O direito de punir que veio paulatinamente
sendo transformado em sua concepção colonial de vingança
do soberano em técnica moderna de ressocialização,
agora, no Brasil, precisa de pronta e eficiente solução
de recuperação que permita abrandar a violência
que tomou conta dos presídios e das ruas. Aqui, foram erros
seguidos: não foi possível cuidar da separação
adequada dos criminosos, não se deu conta que a reunião
de delinqüentes perigosos com quem tinha crimes mais singelos
levaria a uma distorção de grandes proporções
e nem se percebeu, no tempo certo, que a internação
passou a ser indiscriminada e sem critérios.
Agora, para resolver a crise, de
onde retirar recursos financeiros se eles fazem falta em outros setores
prioritários, como saúde e educação, em
um país de população pobre e carente? Uma experiência
indiana — atual e surpreendente — parece sugerir um caminho:
em Tihar, nos arredores de Nova Deli, em um dos maiores estabelecimentos
prisionais do mundo contemporâneo, deu-se fato singular.
Ali, em presídio de segurança
máxima, conhecido como um inferno sem solução,
onde estão internados mais de 13 mil detentos, a criatividade
de uma diretora, agindo sem recursos e investimentos públicos
do governo indiano, viabilizou a utilização de técnica
milenar consistente na exploração de meditação
e estado contemplativo por parte dos reeducandos, com a finalidade
terapêutica de livrá-los de seus sofrimentos pessoais,
proporcionando-lhes melhor qualidade de vida.

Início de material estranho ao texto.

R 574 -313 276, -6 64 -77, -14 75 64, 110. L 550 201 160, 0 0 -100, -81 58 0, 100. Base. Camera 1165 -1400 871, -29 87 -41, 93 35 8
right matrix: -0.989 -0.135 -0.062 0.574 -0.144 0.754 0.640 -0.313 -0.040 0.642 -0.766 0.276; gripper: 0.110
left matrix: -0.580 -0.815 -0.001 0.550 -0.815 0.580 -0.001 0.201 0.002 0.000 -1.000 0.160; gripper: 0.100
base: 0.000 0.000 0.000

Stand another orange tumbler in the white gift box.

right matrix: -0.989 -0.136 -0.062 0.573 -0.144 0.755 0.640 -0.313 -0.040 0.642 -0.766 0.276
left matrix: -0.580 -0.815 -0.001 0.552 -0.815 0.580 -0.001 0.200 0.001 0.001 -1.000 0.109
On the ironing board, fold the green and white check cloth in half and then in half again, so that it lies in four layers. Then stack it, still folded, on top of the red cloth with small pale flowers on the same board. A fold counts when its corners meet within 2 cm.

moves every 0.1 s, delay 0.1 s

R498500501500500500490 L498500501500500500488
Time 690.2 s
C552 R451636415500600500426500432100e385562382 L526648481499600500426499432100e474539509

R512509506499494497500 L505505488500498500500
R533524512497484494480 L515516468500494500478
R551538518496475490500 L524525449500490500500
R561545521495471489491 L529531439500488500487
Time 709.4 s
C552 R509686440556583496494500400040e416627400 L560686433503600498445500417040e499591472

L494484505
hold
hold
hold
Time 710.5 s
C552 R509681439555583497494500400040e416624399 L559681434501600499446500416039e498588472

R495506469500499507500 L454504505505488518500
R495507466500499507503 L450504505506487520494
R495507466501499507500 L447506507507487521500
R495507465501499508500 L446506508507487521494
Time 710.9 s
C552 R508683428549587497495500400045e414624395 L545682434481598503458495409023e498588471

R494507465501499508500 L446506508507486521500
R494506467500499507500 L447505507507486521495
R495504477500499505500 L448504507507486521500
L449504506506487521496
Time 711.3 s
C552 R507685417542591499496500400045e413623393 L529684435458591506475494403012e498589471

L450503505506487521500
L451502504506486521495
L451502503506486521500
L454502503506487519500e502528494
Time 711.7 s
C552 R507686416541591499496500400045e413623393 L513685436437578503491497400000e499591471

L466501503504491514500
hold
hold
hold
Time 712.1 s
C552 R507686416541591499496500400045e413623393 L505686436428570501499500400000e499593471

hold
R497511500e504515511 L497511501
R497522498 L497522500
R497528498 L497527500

A técnica de origem budista
aplicada aos presos indianos acabou por levar ao quase aniquilamento
da reincidência, corrupção e uso de drogas nos
presídios onde está funcionando. Em razão do
sucesso imediato, foi estendida aos funcionários do estabelecimento
e proporcionou a proliferação de cursos periódicos
em uma área especialmente criada para reflexão. A transformação
modelar da prisão Tihar nos últimos 13 anos da experiência
acabou fazendo-a referência para outros presídios indianos.
Mais do que isso, atraiu a atenção de estudiosos e pesquisadores
do mundo todo sobre o fenômeno do controle das angústias
das populações carcerárias.
Mereceu a atenção da
psicanálise e da psiquiatria, já que a reflexão
não é técnica convencional de pacificação
de presidiários. Na verdade, a experiência abriu caminho
inédito com a adoção de solução
prática e econômica para contenção dos
problemas carcerários, transformando a vida na prisão
em rotina mais suportável e menos violenta.

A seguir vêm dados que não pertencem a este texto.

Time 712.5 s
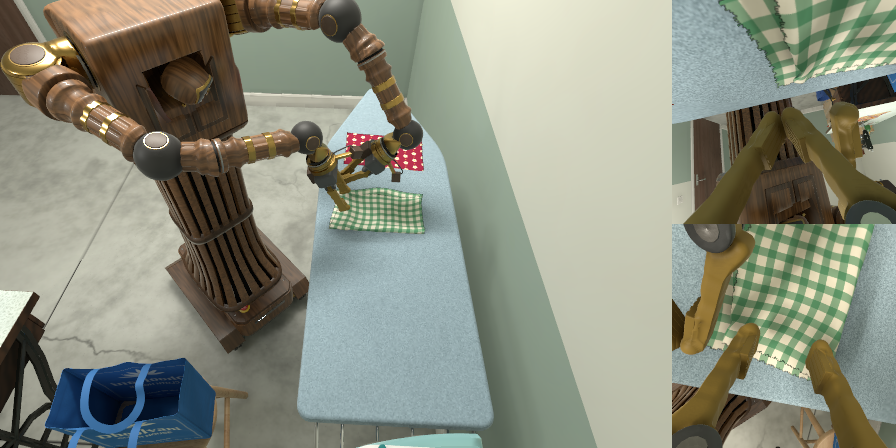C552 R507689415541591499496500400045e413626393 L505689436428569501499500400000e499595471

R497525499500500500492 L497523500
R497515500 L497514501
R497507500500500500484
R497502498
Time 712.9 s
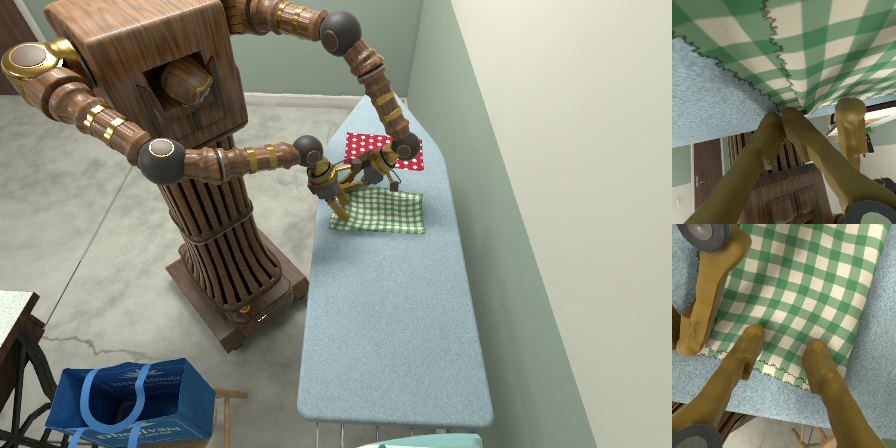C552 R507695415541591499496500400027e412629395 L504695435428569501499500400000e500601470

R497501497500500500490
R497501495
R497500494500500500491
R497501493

Pode parecer estranho para os padrões
ocidentais, já que a realidade brasileira é bem diversa.
Porém, se considerarmos que no Brasil a falta de recursos públicos
e a urgência para o encaminhamento da crise, são na essência
os mesmos problemas que em Tihar demandaram pronta solução,
será justo reconhecer que a experiência do presídio
indiano é uma demonstração forte de que o pragmatismo
também é fator determinante no encaminhamento de soluções.

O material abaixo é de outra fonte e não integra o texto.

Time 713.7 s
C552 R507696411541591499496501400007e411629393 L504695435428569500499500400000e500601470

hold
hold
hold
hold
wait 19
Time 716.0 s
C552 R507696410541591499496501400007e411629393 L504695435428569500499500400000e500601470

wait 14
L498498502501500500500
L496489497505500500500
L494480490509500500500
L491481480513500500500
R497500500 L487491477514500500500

A experiência teve o mérito
de se basear na criatividade no trato com questões polêmicas
e no enfrentamento da realidade que permitiu, com o auxílio
de métodos não convencionais de cumprimento de pena,
o abrandamento da crise. Trabalhou a acumulação das
tensões que dominam os ambientes carcerários, trazendo
demonstração de que a vocação e a criatividade
das autoridades são fatores determinantes para tornar mais
justa e equilibrada a vida das populações carcerárias.